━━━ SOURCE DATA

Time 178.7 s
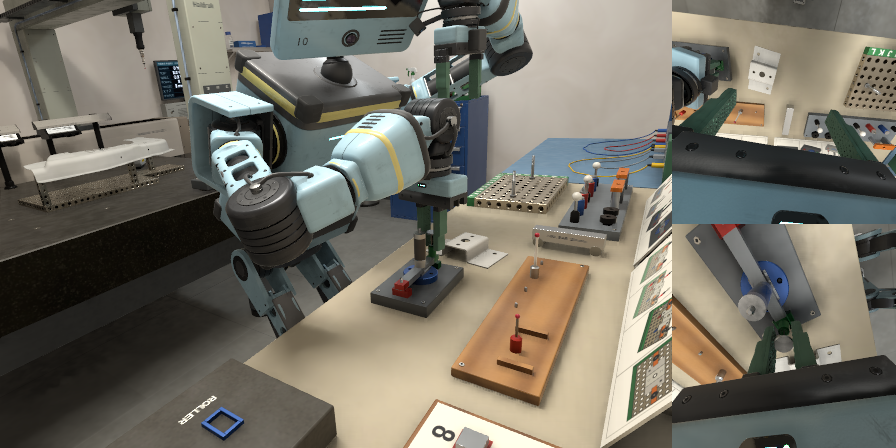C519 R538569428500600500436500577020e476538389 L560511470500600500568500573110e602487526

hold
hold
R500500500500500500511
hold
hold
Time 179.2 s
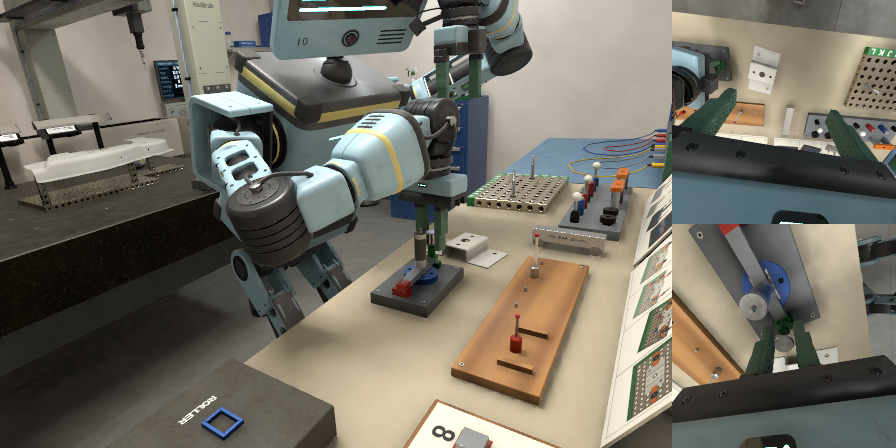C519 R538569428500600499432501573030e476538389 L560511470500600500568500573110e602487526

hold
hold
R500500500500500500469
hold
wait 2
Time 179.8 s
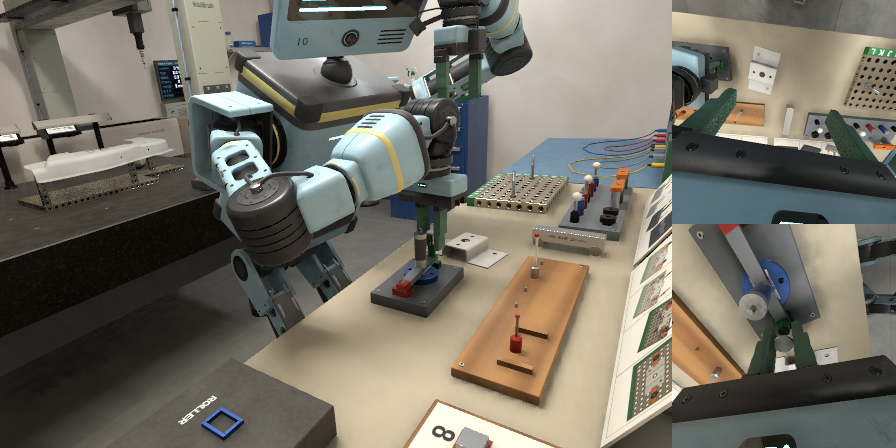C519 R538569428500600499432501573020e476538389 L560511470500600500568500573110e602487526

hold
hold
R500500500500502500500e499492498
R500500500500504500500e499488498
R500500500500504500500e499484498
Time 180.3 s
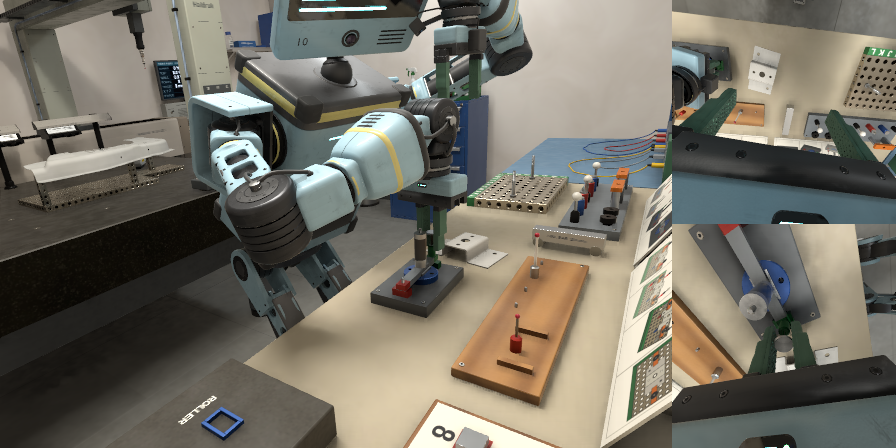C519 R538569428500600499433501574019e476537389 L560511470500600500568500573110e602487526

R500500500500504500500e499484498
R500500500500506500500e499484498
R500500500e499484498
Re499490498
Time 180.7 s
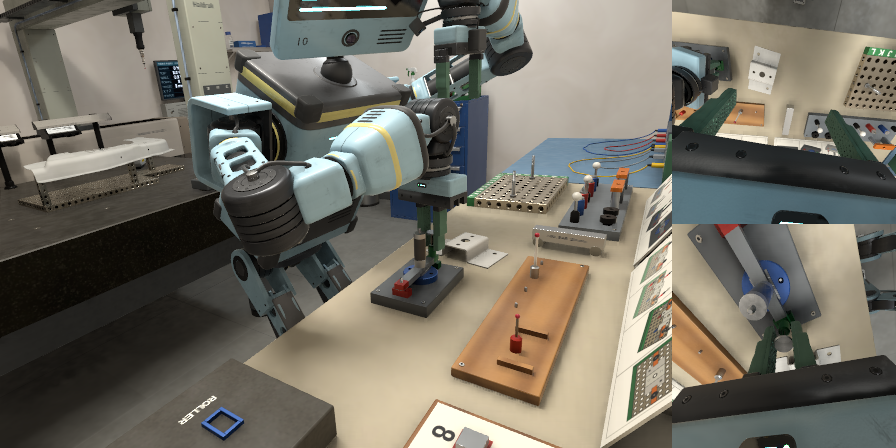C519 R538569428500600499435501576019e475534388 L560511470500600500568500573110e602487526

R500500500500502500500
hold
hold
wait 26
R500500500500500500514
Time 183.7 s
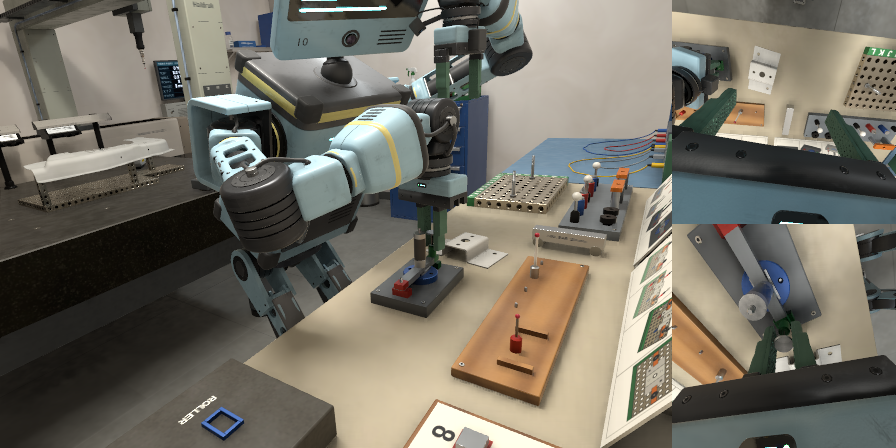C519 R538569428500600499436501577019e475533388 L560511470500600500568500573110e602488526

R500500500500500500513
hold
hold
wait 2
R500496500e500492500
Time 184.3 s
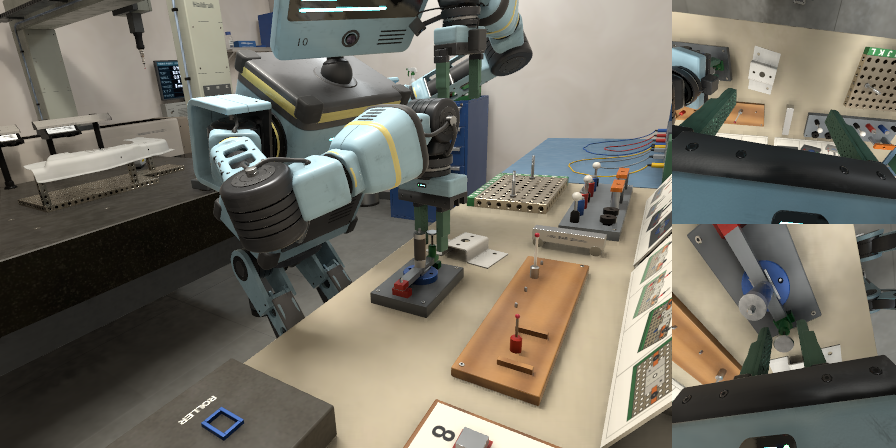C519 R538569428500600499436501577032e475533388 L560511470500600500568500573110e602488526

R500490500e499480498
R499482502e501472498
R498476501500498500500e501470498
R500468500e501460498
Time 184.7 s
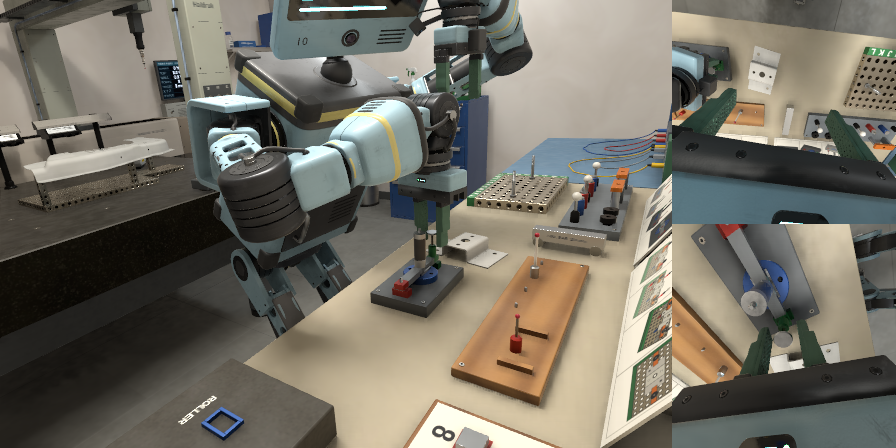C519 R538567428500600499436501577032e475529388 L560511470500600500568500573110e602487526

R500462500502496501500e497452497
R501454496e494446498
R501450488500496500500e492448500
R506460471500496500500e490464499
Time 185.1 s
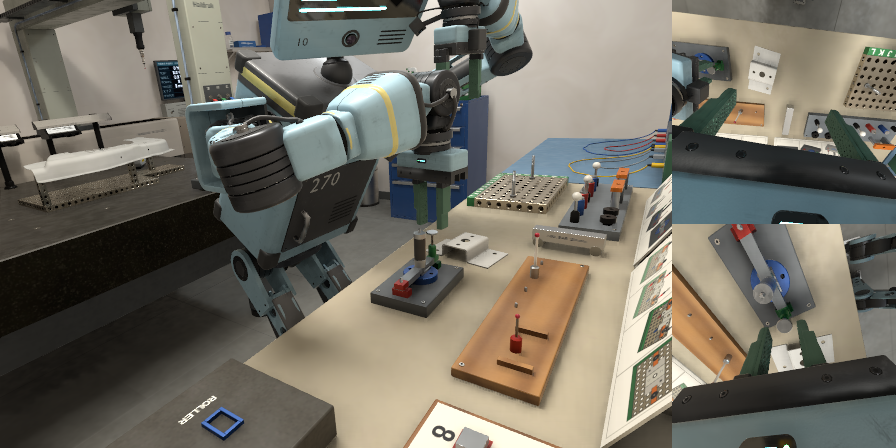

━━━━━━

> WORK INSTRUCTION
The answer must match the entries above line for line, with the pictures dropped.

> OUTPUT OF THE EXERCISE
Time 178.7 s
C519 R538569428500600500436500577020e476538389 L560511470500600500568500573110e602487526

hold
hold
R500500500500500500511
hold
hold
Time 179.2 s
C519 R538569428500600499432501573030e476538389 L560511470500600500568500573110e602487526

hold
hold
R500500500500500500469
hold
wait 2
Time 179.8 s
C519 R538569428500600499432501573020e476538389 L560511470500600500568500573110e602487526

hold
hold
R500500500500502500500e499492498
R500500500500504500500e499488498
R500500500500504500500e499484498
Time 180.3 s
C519 R538569428500600499433501574019e476537389 L560511470500600500568500573110e602487526

R500500500500504500500e499484498
R500500500500506500500e499484498
R500500500e499484498
Re499490498
Time 180.7 s
C519 R538569428500600499435501576019e475534388 L560511470500600500568500573110e602487526

R500500500500502500500
hold
hold
wait 26
R500500500500500500514
Time 183.7 s
C519 R538569428500600499436501577019e475533388 L560511470500600500568500573110e602488526

R500500500500500500513
hold
hold
wait 2
R500496500e500492500
Time 184.3 s
C519 R538569428500600499436501577032e475533388 L560511470500600500568500573110e602488526

R500490500e499480498
R499482502e501472498
R498476501500498500500e501470498
R500468500e501460498
Time 184.7 s
C519 R538567428500600499436501577032e475529388 L560511470500600500568500573110e602487526

R500462500502496501500e497452497
R501454496e494446498
R501450488500496500500e492448500
R506460471500496500500e490464499
Time 185.1 s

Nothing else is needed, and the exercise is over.